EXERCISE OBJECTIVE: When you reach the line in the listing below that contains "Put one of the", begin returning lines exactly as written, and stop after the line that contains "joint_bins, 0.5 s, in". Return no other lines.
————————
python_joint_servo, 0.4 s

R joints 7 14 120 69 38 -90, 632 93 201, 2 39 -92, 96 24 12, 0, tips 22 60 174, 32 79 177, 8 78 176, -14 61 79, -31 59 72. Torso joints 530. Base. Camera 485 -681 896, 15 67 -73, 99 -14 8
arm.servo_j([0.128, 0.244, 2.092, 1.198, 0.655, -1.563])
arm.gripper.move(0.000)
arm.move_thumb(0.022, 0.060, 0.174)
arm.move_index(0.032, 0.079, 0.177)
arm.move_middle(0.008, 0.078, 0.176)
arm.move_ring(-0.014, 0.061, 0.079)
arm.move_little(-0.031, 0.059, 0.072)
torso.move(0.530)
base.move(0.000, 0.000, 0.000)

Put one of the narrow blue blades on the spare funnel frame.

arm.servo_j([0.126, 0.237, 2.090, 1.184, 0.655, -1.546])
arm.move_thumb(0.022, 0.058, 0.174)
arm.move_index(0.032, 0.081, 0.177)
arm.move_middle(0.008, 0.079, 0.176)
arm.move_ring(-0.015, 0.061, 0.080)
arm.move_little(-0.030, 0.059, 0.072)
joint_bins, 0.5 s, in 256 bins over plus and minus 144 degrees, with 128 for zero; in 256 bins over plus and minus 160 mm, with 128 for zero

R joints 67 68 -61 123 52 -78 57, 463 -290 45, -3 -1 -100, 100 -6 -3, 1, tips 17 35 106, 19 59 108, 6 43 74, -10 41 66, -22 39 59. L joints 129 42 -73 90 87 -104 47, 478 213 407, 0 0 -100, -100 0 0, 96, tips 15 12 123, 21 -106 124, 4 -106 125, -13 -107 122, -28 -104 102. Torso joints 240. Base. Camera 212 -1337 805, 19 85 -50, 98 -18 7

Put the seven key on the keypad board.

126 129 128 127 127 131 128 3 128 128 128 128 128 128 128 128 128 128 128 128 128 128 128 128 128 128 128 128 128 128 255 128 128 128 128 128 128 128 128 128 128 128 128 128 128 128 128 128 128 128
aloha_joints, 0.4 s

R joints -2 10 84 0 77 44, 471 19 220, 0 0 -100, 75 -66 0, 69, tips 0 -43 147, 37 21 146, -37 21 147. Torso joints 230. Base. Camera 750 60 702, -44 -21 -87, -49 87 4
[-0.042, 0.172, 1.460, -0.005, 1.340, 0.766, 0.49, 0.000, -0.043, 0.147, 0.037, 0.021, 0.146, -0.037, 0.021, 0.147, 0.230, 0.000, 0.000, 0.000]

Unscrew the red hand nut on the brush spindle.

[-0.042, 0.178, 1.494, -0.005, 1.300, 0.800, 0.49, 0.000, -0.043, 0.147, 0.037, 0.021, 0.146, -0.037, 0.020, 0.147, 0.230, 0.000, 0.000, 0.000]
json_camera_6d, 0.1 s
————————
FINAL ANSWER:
Put one of the narrow blue blades on the spare funnel frame.

arm.servo_j([0.126, 0.237, 2.090, 1.184, 0.655, -1.546])
arm.move_thumb(0.022, 0.058, 0.174)
arm.move_index(0.032, 0.081, 0.177)
arm.move_middle(0.008, 0.079, 0.176)
arm.move_ring(-0.015, 0.061, 0.080)
arm.move_little(-0.030, 0.059, 0.072)
joint_bins, 0.5 s, in 256 bins over plus and minus 144 degrees, with 128 for zero; in 256 bins over plus and minus 160 mm, with 128 for zero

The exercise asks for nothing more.